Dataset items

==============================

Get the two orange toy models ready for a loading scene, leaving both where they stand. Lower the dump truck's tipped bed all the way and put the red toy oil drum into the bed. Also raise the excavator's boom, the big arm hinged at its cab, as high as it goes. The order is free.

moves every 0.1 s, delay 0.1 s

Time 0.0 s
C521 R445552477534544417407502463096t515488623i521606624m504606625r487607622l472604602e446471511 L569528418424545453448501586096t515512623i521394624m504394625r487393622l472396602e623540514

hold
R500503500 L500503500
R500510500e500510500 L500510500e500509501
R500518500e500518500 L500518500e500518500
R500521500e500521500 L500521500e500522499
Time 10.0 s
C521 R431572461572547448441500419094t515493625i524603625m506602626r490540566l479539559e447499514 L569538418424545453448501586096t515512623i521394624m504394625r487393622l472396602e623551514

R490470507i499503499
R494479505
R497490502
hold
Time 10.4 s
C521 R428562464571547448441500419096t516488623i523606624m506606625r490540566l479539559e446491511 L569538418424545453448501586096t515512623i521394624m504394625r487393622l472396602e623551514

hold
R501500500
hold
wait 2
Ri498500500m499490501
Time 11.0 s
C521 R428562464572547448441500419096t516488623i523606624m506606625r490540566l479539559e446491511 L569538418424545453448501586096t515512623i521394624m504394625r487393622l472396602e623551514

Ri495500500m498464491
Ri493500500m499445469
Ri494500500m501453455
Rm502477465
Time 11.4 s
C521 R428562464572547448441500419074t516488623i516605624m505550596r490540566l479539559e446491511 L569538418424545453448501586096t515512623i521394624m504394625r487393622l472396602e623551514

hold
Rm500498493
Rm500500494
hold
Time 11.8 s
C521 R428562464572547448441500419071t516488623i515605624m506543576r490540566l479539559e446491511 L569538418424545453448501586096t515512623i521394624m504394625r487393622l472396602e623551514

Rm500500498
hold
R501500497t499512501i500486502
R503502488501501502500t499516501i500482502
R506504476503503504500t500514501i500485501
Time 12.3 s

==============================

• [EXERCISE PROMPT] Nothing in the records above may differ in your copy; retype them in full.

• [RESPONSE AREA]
Get the two orange toy models ready for a loading scene, leaving both where they stand. Lower the dump truck's tipped bed all the way and put the red toy oil drum into the bed. Also raise the excavator's boom, the big arm hinged at its cab, as high as it goes. The order is free.

moves every 0.1 s, delay 0.1 s

Time 0.0 s
C521 R445552477534544417407502463096t515488623i521606624m504606625r487607622l472604602e446471511 L569528418424545453448501586096t515512623i521394624m504394625r487393622l472396602e623540514

hold
R500503500 L500503500
R500510500e500510500 L500510500e500509501
R500518500e500518500 L500518500e500518500
R500521500e500521500 L500521500e500522499
Time 10.0 s
C521 R431572461572547448441500419094t515493625i524603625m506602626r490540566l479539559e447499514 L569538418424545453448501586096t515512623i521394624m504394625r487393622l472396602e623551514

R490470507i499503499
R494479505
R497490502
hold
Time 10.4 s
C521 R428562464571547448441500419096t516488623i523606624m506606625r490540566l479539559e446491511 L569538418424545453448501586096t515512623i521394624m504394625r487393622l472396602e623551514

hold
R501500500
hold
wait 2
Ri498500500m499490501
Time 11.0 s
C521 R428562464572547448441500419096t516488623i523606624m506606625r490540566l479539559e446491511 L569538418424545453448501586096t515512623i521394624m504394625r487393622l472396602e623551514

Ri495500500m498464491
Ri493500500m499445469
Ri494500500m501453455
Rm502477465
Time 11.4 s
C521 R428562464572547448441500419074t516488623i516605624m505550596r490540566l479539559e446491511 L569538418424545453448501586096t515512623i521394624m504394625r487393622l472396602e623551514

hold
Rm500498493
Rm500500494
hold
Time 11.8 s
C521 R428562464572547448441500419071t516488623i515605624m506543576r490540566l479539559e446491511 L569538418424545453448501586096t515512623i521394624m504394625r487393622l472396602e623551514

Rm500500498
hold
R501500497t499512501i500486502
R503502488501501502500t499516501i500482502
R506504476503503504500t500514501i500485501
Time 12.3 s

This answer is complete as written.